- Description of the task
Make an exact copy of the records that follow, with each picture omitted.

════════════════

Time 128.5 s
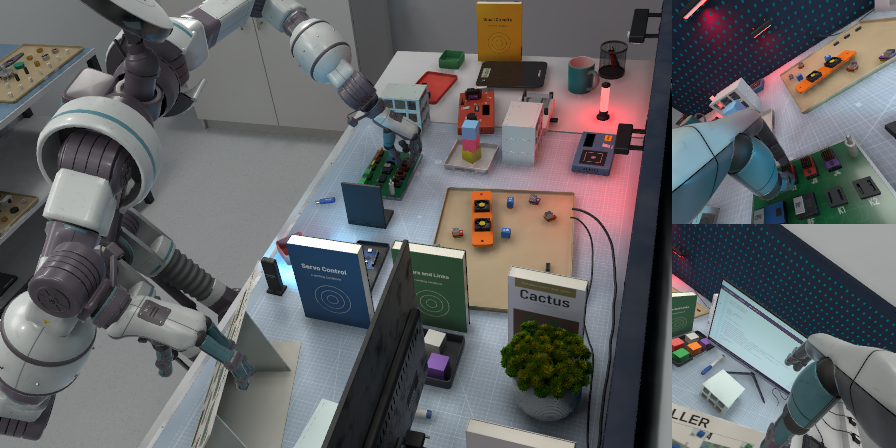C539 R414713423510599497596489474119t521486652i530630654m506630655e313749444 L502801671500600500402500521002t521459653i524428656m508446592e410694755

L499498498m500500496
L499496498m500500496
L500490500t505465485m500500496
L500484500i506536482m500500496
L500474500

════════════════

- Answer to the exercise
Time 128.5 s
C539 R414713423510599497596489474119t521486652i530630654m506630655e313749444 L502801671500600500402500521002t521459653i524428656m508446592e410694755

L499498498m500500496
L499496498m500500496
L500490500t505465485m500500496
L500484500i506536482m500500496
L500474500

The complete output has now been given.